Full outer join question

  • I have two large tables that I need to compare them side-by-side for many of their columns. However, I only need to compare a subset of rows, yet still a large subset. I want to take full advantage of the indexes in both tables and that's where I have my question. Here's an example:

    declare @T1 table

    (

    IndexID int identity(1,1),

    PID int,

    ID int,

    Name varchar(20),

    ParameterValue int,

    primary key ( Name, IndexID )

    )

    declare @T2 table

    (

    IndexID int identity(1,1),

    Name varchar(30),

    ParameterValue int,

    Process bit,

    primary key ( Name, IndexID )

    )

    insert@T1 ( PID, ID, Name, ParameterValue )

    values( 1, 1, 'ABC', 10 ),

    ( 1, 2, 'XYZ', 20 ),

    ( 1, 3, 'PQR', 30 ),

    ( 2, 1, 'ABC', 10 ),

    ( 2, 2, 'XYZ', 20 ),

    ( 2, 3, 'PQR', 30 )

    insert@T2 ( Name, ParameterValue, Process )

    values( 'ABC', 10, 0 ),

    ( 'XYZ', 25, 0 ),

    ( 'JKL', 50, 0 ),

    ( 'MNO', 60, 0 ),

    ( 'ABC', 10, 1 ),

    ( 'XYZ', 25, 1 ),

    ( 'JKL', 50, 1 )

    I want to compare side by side the column ParameterValue in both table. For table @T1, I only want to use the rows with PID = 2, and in table @T2, I only want to use the rows with Process = 1.

    I can write the query:

    selectOldIndexID = T1.IndexID,

    NewIndexID = T2.IndexID,

    PID = T1.PID,

    ID = T1.ID,

    Name = ISNULL(T2.Name,T1.Name),

    OldParam = T1.ParameterValue,

    NewParam = T2.ParameterValue,

    IsNew = case

    when(

    T2.IndexID is not null and

    (

    T1.IndexID is null or

    (

    T1.IndexID is not null and

    isnull(T2.ParameterValue,-1) <> isnull(T1.ParameterValue,-1)

    )

    )

    )

    then 1

    else 0

    end,

    IsOld = case

    when(

    T1.IndexID is not null and

    (

    T2.IndexID is null or

    (

    T2.IndexID is not null and

    isnull(T2.ParameterValue,-1) <> isnull(T1.ParameterValue,-1)

    )

    )

    )

    then 1

    else 0

    end

    from(

    select*

    from@T1

    wherePID = 2

    ) T1 full outer join

    (

    select *

    from@T2

    whereProcess = 1

    ) T2 on

    T2.Name = T1.Name

    which gives me the result:

    OldIndexID NewIndexID PID ID Name OldParam NewParam IsNew IsOld

    ----------- ----------- ----------- ----------- ----- ----------- ----------- ----------- -----------

    4 5 2 1 ABC 10 10 0 0

    5 6 2 2 XYZ 20 25 1 1

    6 NULL 2 3 PQR 30 NULL 0 1

    NULL 7 NULL NULL JKL NULL 50 1 0

    While this result is correct and I can identify what hasn't changed, what changes, what is new, and what needs to be removed, I am afraid the for very large data sets in @T1 and @T2 (permanent tables in my case) will not take full advantage of the indexes I have on Name. In fact the execution plan tells me exactly that.

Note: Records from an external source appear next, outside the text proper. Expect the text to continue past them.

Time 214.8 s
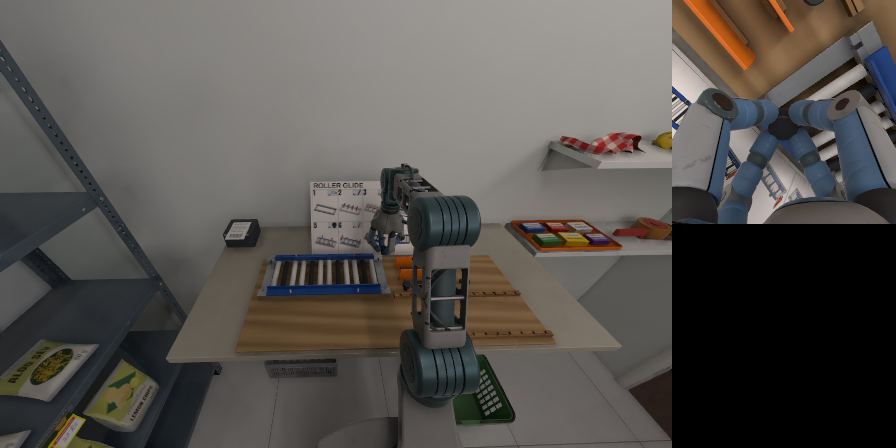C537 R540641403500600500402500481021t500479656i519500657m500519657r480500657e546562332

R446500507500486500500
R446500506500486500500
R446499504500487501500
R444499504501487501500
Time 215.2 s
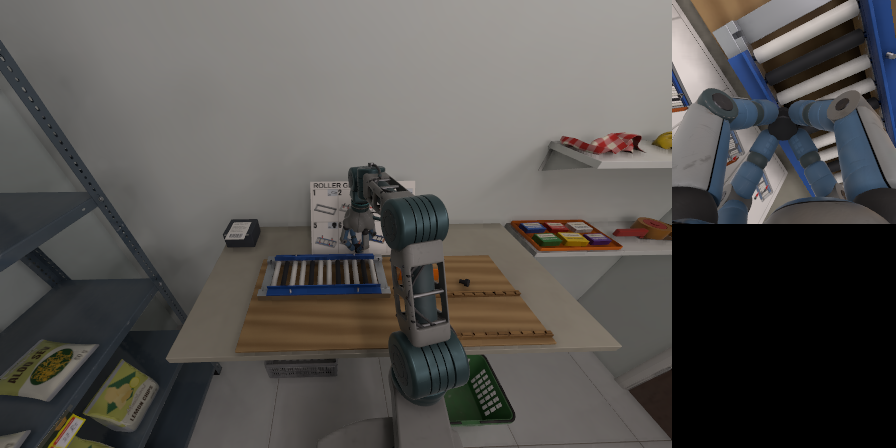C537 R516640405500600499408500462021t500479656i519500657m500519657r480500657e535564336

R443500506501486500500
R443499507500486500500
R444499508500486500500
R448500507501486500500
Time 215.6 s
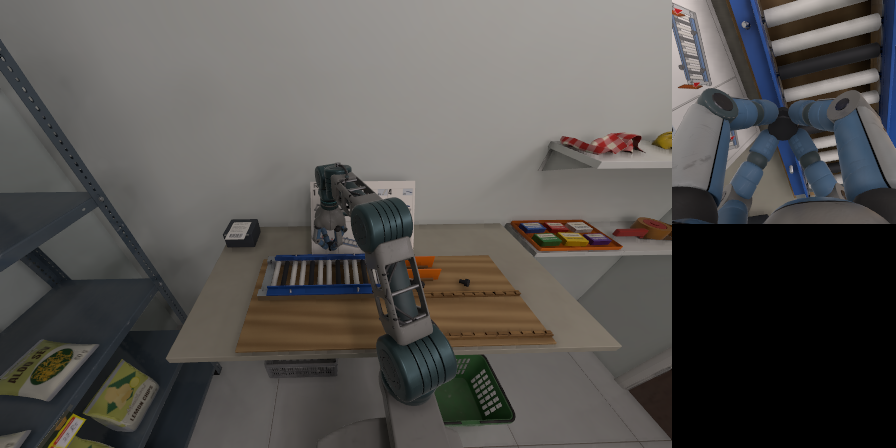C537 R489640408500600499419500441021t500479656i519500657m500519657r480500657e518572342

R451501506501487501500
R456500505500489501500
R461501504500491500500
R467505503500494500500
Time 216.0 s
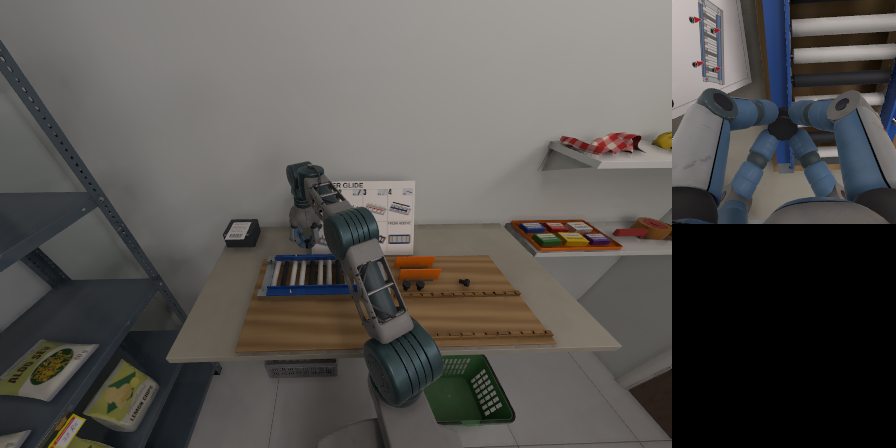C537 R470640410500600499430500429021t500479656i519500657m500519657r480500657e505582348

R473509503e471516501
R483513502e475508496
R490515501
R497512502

    I need to rebuild this query such that it filters out records that are of no interest (PID = 1 in table @T1 and Process = 0 in table @T2) and the full outer join still uses the index on Name on both tables.

    Any help is greatly appreciated.

  • Couple things.

    First and foremost, you're not going to know how a SQL call scales to "very large" table sizes with table variables. Table variables by nature have no statistics built on them, and are optimized somewhat differently than persisted tables.

    The other problem with using table variables is that you can't really index them in any sort of meaningful way.

    The first thing I'd suggest is running this operation at "scale" and observing the execution plan looking for costly operations like table scans, which you'll probably see given all the stuff that's going on here.

    Building some supporting indices on the tables may give you better performance. You could also try building a scaled down version using temp tables. Also, what a "very large" table is to one person, may be trivial to a modern SQL Server. I work with tables in the 1-2 billion row range, and that's what I'd consider "pretty big". Even so, there are people who might think those are small. People who don't regularly work with SQL Server often think thousands of rows are "big". My point is, unless you have some statistics showing that what you're trying to do is untenable (and why), you might as well just see what happens.

    The other thing I'd recommend, which has been invaluable to me working with large data sets is to break the operation down into individual component. For example, a full outer join is basically a left join and a right join done at once. While it's often desirable to want to write one really awesome query to do everything you want all at once, sometimes SQL has trouble figuring out the best way to do things when you have lots of case statements, null checks or joins on unindexed columns. You can often "hold its hand" though what you're trying to do by breaking out one big complex statement into multiple smaller, optimized statements.

    Executive Junior Cowboy Developer, Esq.[/url]

  • N_Muller (10/27/2014)


    I need to rebuild this query such that it filters out records that are of no interest (PID = 1 in table @T1 and Process = 0 in table @T2) and the full outer join still uses the index on Name on both tables.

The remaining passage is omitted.